Why do you not update steps and path here? If there is a reason, add a comment ;)
I suppose it is because you don't step to another `center`?

src/hotspot/share/opto/graphInvariants.cpp line 175:

> 173:     }
> 174:   }
> 175: }

`make` suggests that this is a factory pattern. But it rather just prints / dumps.
I'd suggest `print_list_of_inputs`.

src/hotspot/share/opto/graphInvariants.cpp line 181:

> 179:   bool check(const Node* center, Node_List& steps, GrowableArray<int>& path, stringStream& ss) const override {
> 180:     if (center->req() != _expect_req) {
> 181:       ss.print_cr("Unexpected number of input. Expected: %d. Found: %d", _expect_req, center->req());

Suggestion:

      ss.print_cr("Unexpected number of inputs. Expected exactly: %d. Found: %d", _expect_req, center->req());

Something should say that the expected number was exact.

src/hotspot/share/opto/graphInvariants.cpp line 187:

> 185:     return true;
> 186:   }
> 187:   const uint _expect_req;

Suggestion:

private:
  const uint _expect_req;

src/hotspot/share/opto/graphInvariants.cpp line 194:

> 192:   bool check(const Node* center, Node_List& steps, GrowableArray<int>& path, stringStream& ss) const override {
> 193:     if (center->req() < _expect_req) {
> 194:       ss.print_cr("Too small number of input. Expected: %d. Found: %d", _expect_req, center->req());

Grammar: Either "Too few inputs" or "Number of inputs too small".

src/hotspot/share/opto/graphInvariants.cpp line 200:

> 198:     return true;
> 199:   }
> 200:   const uint _expect_req;

Suggestion:

private:
  const uint _expect_req;

src/hotspot/share/opto/graphInvariants.cpp line 211:

> 209:   AtInput(uint which_input, const Pattern* pattern) : _which_input(which_input), _pattern(pattern) {}
> 210:   bool check(const Node* center, Node_List& steps, GrowableArray<int>& path, stringStream& ss) const override {
> 211:     assert(_which_input < center->req(), "Input number is out of range");

Hmm. Could still be nice if we did our best here, and responded nicely.
Just in case someone messes up the pattern, and then we get an assert here.
Maybe the bug is hard to reproduce, and having the printed statements would have helped a little?
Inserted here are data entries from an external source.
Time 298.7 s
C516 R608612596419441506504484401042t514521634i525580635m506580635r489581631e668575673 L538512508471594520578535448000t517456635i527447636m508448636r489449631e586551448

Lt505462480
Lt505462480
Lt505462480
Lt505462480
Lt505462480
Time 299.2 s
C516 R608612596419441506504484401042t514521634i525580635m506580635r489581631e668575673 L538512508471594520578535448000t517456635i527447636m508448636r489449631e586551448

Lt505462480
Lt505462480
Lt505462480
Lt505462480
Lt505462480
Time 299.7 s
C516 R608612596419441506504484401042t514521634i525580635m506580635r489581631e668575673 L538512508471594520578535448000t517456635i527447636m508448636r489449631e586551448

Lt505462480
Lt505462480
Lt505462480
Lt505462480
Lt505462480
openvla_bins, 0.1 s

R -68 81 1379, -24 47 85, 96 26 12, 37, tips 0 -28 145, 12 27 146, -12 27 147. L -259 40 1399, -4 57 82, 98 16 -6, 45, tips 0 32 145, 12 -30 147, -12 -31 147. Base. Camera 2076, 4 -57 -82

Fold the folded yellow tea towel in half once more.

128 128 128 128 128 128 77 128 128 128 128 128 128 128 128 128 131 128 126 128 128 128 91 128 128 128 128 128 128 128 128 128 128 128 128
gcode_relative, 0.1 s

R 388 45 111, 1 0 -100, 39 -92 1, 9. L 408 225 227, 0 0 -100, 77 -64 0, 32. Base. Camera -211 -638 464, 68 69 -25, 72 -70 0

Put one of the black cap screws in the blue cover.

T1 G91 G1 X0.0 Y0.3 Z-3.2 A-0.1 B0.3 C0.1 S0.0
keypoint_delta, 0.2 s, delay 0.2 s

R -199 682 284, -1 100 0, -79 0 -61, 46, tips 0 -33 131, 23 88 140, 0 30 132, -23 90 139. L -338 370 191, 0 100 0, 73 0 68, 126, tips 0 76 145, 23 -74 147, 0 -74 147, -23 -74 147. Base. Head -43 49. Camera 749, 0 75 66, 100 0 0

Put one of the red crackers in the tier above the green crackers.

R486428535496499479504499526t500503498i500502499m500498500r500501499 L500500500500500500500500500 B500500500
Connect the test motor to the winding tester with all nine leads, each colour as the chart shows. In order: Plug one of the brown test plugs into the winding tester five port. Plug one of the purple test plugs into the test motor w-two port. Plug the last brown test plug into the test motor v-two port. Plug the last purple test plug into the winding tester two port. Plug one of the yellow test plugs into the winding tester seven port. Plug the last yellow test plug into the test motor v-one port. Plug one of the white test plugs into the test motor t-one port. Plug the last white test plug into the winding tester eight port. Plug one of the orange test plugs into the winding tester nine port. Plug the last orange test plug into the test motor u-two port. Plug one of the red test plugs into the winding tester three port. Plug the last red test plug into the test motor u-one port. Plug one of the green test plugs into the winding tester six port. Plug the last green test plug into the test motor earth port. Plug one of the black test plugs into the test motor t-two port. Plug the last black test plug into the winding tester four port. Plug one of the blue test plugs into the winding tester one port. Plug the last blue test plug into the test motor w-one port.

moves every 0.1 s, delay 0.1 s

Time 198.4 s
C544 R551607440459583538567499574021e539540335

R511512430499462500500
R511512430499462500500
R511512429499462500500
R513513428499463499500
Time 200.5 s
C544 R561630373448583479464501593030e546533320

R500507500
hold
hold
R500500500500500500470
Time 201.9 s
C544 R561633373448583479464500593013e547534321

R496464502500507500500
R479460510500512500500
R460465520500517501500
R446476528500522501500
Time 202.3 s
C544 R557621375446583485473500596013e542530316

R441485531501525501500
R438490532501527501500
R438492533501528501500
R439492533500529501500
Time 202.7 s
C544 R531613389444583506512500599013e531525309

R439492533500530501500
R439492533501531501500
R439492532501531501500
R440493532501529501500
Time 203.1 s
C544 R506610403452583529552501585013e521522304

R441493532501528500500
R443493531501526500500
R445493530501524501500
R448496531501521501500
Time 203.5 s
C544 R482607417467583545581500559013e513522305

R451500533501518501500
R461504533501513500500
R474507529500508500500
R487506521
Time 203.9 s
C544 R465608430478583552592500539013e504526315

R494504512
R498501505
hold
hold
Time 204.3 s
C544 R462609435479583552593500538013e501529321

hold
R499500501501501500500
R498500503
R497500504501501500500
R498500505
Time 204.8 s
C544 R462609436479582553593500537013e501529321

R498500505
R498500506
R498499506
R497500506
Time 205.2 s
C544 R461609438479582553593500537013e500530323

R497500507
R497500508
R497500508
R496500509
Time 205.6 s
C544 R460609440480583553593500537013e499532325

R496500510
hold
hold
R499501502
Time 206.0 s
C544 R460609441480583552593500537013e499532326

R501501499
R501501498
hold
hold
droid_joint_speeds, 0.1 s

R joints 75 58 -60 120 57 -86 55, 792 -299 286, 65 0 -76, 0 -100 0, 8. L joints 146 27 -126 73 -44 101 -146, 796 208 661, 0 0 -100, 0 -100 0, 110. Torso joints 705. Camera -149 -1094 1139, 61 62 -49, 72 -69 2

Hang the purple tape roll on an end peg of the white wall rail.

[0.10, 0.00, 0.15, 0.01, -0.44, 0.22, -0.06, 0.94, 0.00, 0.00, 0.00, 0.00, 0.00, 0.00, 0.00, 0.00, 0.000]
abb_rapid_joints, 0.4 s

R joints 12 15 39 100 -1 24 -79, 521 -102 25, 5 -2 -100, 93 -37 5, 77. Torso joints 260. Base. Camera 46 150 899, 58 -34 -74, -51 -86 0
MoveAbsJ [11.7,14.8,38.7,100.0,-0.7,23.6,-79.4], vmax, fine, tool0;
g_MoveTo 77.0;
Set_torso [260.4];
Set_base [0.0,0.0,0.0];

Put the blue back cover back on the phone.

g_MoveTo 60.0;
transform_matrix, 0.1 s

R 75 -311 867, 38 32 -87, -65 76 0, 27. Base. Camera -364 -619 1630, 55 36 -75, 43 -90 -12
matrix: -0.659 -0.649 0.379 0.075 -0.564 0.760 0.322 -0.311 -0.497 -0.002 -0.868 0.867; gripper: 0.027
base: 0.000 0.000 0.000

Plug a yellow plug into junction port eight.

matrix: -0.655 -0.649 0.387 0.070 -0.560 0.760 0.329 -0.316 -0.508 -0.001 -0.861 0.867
src/hotspot/share/opto/graphInvariants.cpp line 215:

> 213:       ss.print_cr("Input at index %d is nullptr.", _which_input);
> 214:       return false;
> 215:     }

So we would never do `AtInput(0, ExpectNullptr())` for example?
Fine with me, just an idea to consider ;)

src/hotspot/share/opto/graphInvariants.cpp line 222:

> 220:     }
> 221:     return result;
> 222:   }

Would this not read better?
Suggestion:

    bool success = _pattern->check(center->in(_which_input), state);
    if (!success) {
      state.trace_failure_path(center, _which_input);
    }
    return success;
  }

src/hotspot/share/opto/graphInvariants.cpp line 224:

> 222:   }
> 223:   const uint _which_input;
> 224:   const Pattern* const _pattern;

Suggestion:

private:
  const uint _which_input;
  const Pattern* const _pattern;

src/hotspot/share/opto/graphInvariants.cpp line 234:

> 232:   bool check(const Node* center, Node_List& steps, GrowableArray<int>& path, stringStream& ss) const override {
> 233:     if (!(center->*_type_check)()) {
> 234:       ss.print_cr("Unexpected type: %s.", center->Name());

Is there a way we could say what we actually do expect? Not really, right? We'd need to do it via macro again.

src/hotspot/share/opto/graphInvariants.cpp line 239:

> 237:     return true;
> 238:   }
> 239:   bool (Node::*_type_check)() const;

Suggestion:

private:
  bool (Node::*_type_check)() const;

I would also suggest that you use a `typedef` here.
Something like:
`typedef bool (Node::*TypeCheckMethod)() const;`
Then you can write
Suggestion:

public:
  const TypeCheckMethod _type_check;

src/hotspot/share/opto/graphInvariants.cpp line 282:

> 280: 
> 281:   bool check(const Node* center, Node_List& steps, GrowableArray<int>& path, stringStream& ss) const override {
> 282:     Node_List outputs_of_correct_type;

You should probably have a `ResourceMark` here.
Or just avoid the allocation by first only holding a pointer, and then if you find multiple you just traverse again.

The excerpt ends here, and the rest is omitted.